KHYBER AGENCY: Around 58 schools, mostly those for girls, have been attacked by militants in Khyber Agency since the US-led invasion of Afghanistan in 2001.
“The militants have also destroyed scores of schools, including the girls degree college in Darra Adam Khel, which borders the Khyber Agency,” Hashim Khan, education officer for the Khyber Agency, told The Express Tribune. Surprisingly, education institutes in Kurram Agency have been spared by militants, Khan added.
Each school in Bara subdivision has been blown up three times by militants, it is reported.
In Bara, hundreds of schools have been closed since the security forces launched an operation against extremist group Lashkar-e-Islam in 2009. This has put the future of thousands of students at risk.

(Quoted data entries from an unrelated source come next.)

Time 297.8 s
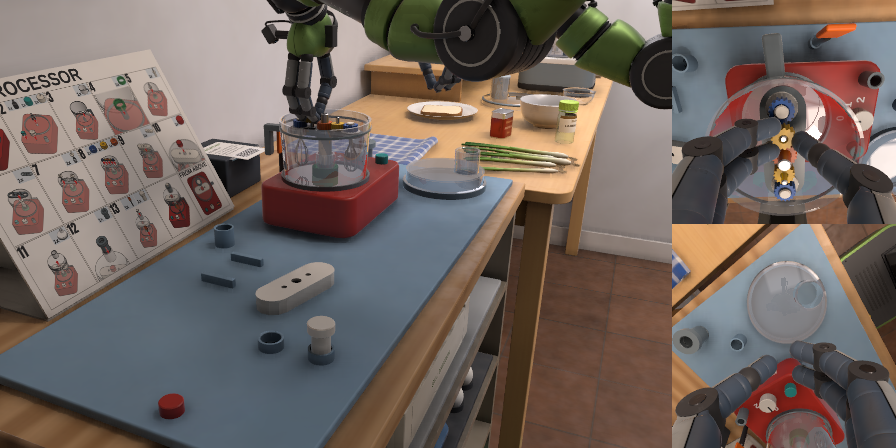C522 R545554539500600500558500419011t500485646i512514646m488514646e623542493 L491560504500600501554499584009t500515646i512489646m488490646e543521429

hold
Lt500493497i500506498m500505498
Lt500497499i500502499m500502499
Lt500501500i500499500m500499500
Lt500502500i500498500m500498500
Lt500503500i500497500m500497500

However, Rehan Gul Khattak, Assistant Political Agent for Bara, said that all schools in the Bar Qambarkhel area of Bara were reopened a week ago. The rest will open once the security operation is completed.
Khan said that the education department has made arrangements for hundreds of students from Bara subdivision to move to the settled areas of neighbouring Khyber-Pakhtunkhwa.
In the remote Tirah Valley of Khyber Agency, schools have been shut for the past two years because teachers have been threatened by militants. Hundreds of community schools were also shut in the region, but were reopened by the Fata Secretariat following relentless protests by teachers.
Compared to Bara, the situation is comparatively better in Jamrud and Landikotal subdivisions. But even here students study in tents perched on the debris of schools destroyed by militants.
Haji Moeez Khan, a landlord in the Bakkarabad area of Jamrud, recalls an attack on a boys primary school built on his land. “I was sleeping at home when I heard a huge blast. I rushed out of my house and saw the school building reduced to a heap of bricks.”
Khan said the education department provided them a few chairs, stationery, blackboard and a tent.
In the Khyber village of Landikotal, girls schools have primarily been targeted. Now villagers have started hiring women teachers so that girls can at least study at their hujras (guesthouses).
“My little daughter, Laila, studied at a local school. The day it was destroyed, Laila came to me crying, ‘Where will I study now,” said a villager Hamid Gul, while referring to Muhammad Shah Primary School which was dynamited last week.
The Express Tribune tried to contact spokespersons of different militant groups in Khyber Agency, but no one was ready to comment on the issue.
Published in The Express Tribune, October 15th, 2011.